Она с полуупреком выкинула вперед свою маленькую ручку.
— Никто, с кем вы могли бы подраться, полковник; всего лишь я. У меня вообще нет обыкновения вскрывать чужие письма, и для себя самой я бы этого делать не стала; я сделала это для вас.
— Для меня?
— Для вас. Я сообразила, что вы можете предпринять, и велела Сэму принести письма сперва мне. Для меня неважно было, что вы напишете своей компании, потому что они вами дорожат и ставят на ту же карту, что и вы. То письмо я вскрывать не стала, но
Быстрая и совсем новая мысль озарила Кортленда. Впервые за время их знакомства он вдруг ухватил, что составляло подлинную сущность ее природы.
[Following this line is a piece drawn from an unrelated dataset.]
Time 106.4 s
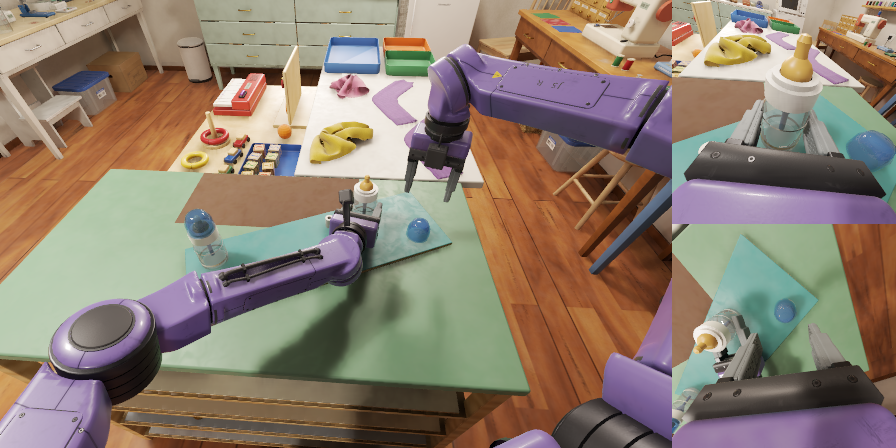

Глядя на нее теперь ясным взором, он понял смысл этой мягкой благосклонности, такой чистосердечной, но не всегда поверяемой рассудком, ее независимым интеллектом, этой искренней речи и правдивых этих интонаций. Перед ним стояла истинная дочь своих отцов — племени исконных политиков! Все, что он слышал об их ловкости, такте, об умении все подчинять своим целям, стояло перед ним в живом воплощении и облаченное к тому же в прелесть женственности. Странное чувство облегчения охватило его — может быть, зародившаяся надежда.
— Но каким образом это обеспечит безопасность Катону на будущее? Или послужит защитой другим? — сказал он, подняв на нее глаза.
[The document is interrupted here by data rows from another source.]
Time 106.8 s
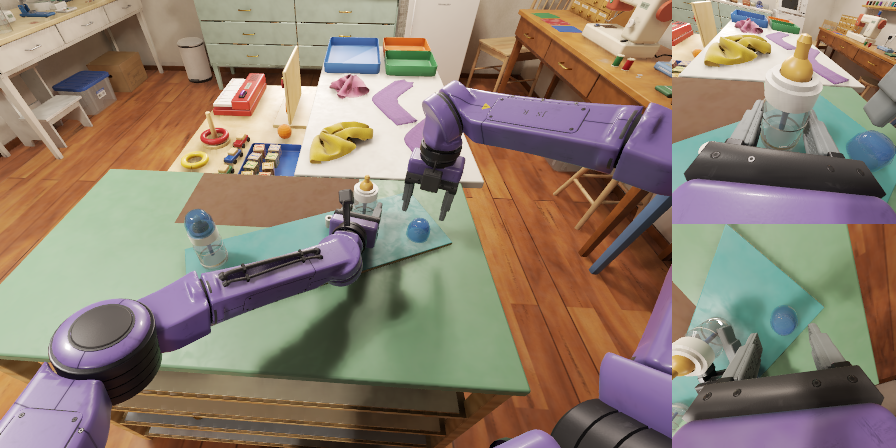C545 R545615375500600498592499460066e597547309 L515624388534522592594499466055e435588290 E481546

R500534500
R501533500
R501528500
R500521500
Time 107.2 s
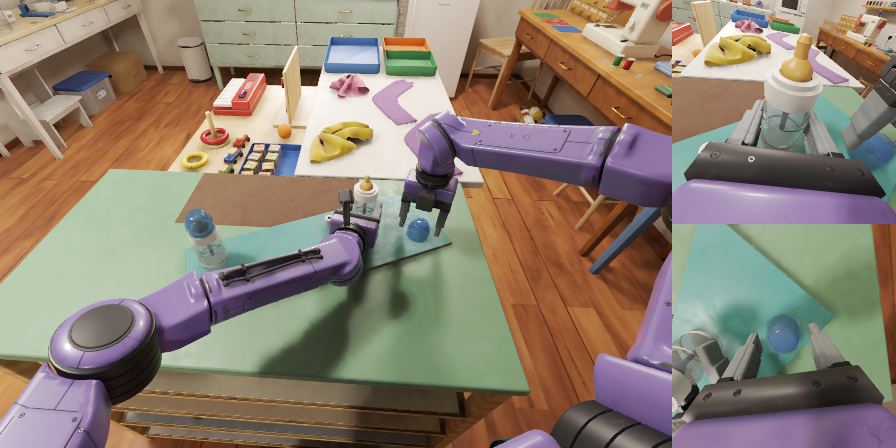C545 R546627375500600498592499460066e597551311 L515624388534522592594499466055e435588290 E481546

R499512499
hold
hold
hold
— Вам, полковник, о будущем можно и не беспокоиться, если, как вы тут сообщаете, вы уходите со службы и вам назначают преемника, — ответила она, принимая более горделивую осанку.
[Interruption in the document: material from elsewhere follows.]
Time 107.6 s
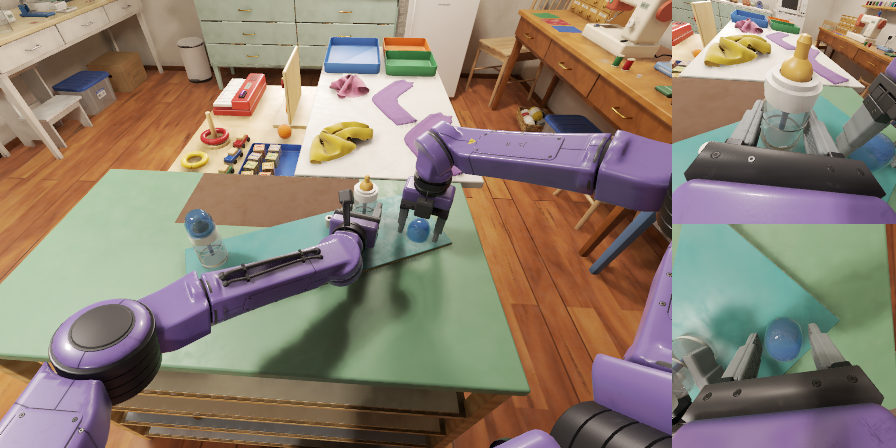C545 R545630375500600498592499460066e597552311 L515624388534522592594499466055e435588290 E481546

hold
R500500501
— Но вы же не думаете, что я оставлю вас при таком тревожном положении, — сказал он с жаром. Но вдруг осекся, его лицо омрачилось. — Я забыл, — добавил он, — вы будете под надежной защитой. Теперь ваш… двоюродный брат… всегда подаст вам совет одноплеменника и… и самого близкого человека.
К его несказанному удивлению, мисс Салли наклонилась вперед в своем кресле и зарылась смеющимся лицом в ладони. Когда снова стали видны ямочки на ее щеках, она сказала сквозь смех:
— А не кажется ли вам, полковник что в роли миротворца мой двоюродный брат потерпел еще худший провал, чем вы?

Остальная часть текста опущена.